Yoni Heisler | May 29, 2013
Evidence indicates Apple is pouring resources into development of 'snap bracelet' style device with a flexible display.

Apple's patent reads in part:

``In a first equilibrium position they can be flat. The second equilibrium is typically reached by slapping the flat embodiment across the wrist, at which point the bracelet curls around the wrist and stays relatively secure in a roughly circular position."

Much like the iPhone, the focal point of the iWatch would be a large and dynamic screen. One inherent problem, however, is that individuals have wrists of varying sizes. Consequently, how can Apple design a watch and account for a display that would necessarily be slightly different from user to user?

Apple's patent describes a clever solution wherein sensors on the watch would detect unused portions of the display and deactivate them accordingly.

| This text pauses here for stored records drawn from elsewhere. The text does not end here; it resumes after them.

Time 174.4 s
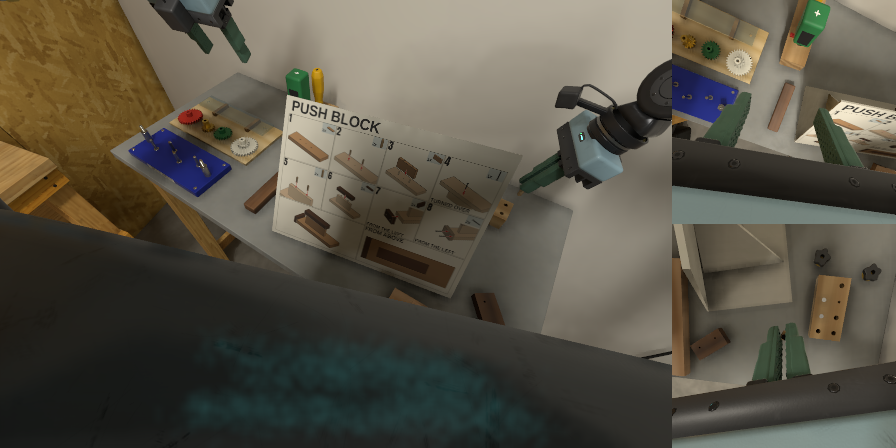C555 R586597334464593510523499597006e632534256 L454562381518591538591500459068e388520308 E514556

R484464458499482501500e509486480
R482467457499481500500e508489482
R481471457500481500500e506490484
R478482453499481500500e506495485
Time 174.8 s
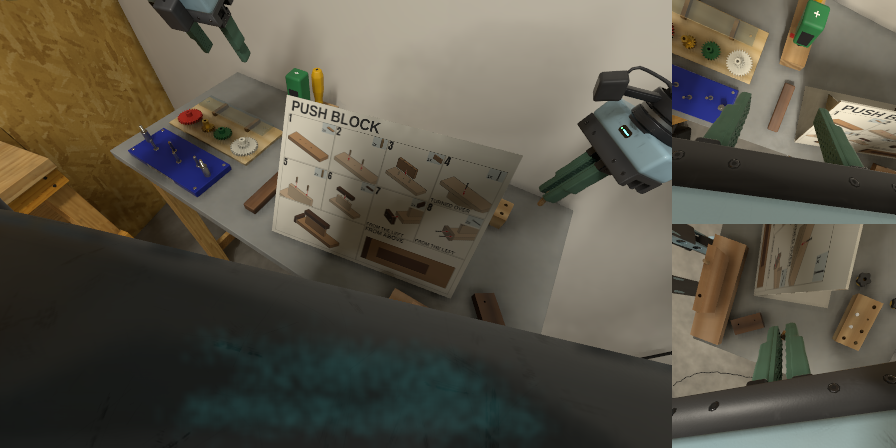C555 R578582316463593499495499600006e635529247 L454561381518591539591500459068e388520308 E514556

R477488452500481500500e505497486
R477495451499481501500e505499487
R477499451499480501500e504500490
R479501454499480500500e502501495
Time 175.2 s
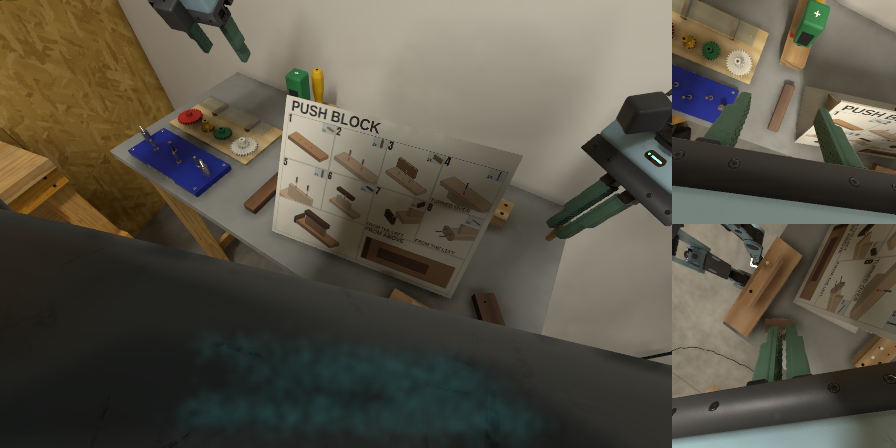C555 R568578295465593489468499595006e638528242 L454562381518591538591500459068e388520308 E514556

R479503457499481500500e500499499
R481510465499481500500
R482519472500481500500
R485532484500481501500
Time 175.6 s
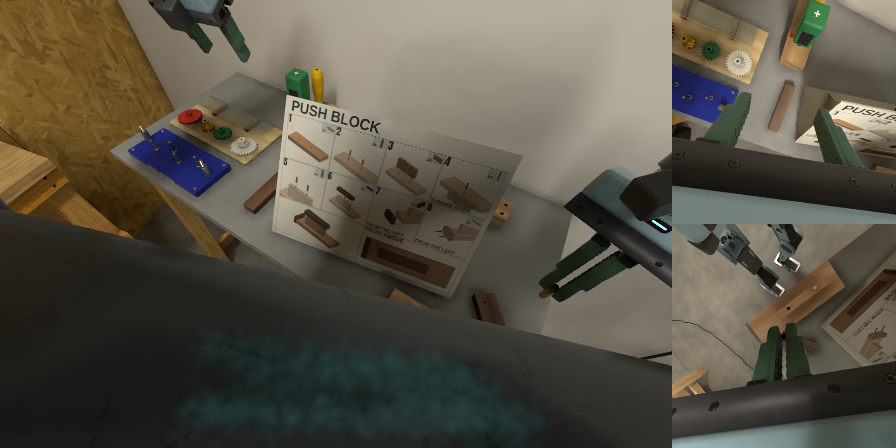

This, Apple writes, would "have the additional advantage of saving accessory device power."

As you can see from Apple's patent illustration above, the sensors would detect where the watch overlaps on a user's wrist. Consequently, the device would be able to provide a seamless display of information no matter the wrist size of the user.

And here's what a side view of the device would look like.

Below is a patent drawing illustrating what an iWatch style device would look like from the top in its uncurved state.

Item 302 points to the device's flexible display while item 306 points to the opposite side of the device's electronic modules which are detailed below.

This patent illustration purports to show what an iWatch might look like from the bottom.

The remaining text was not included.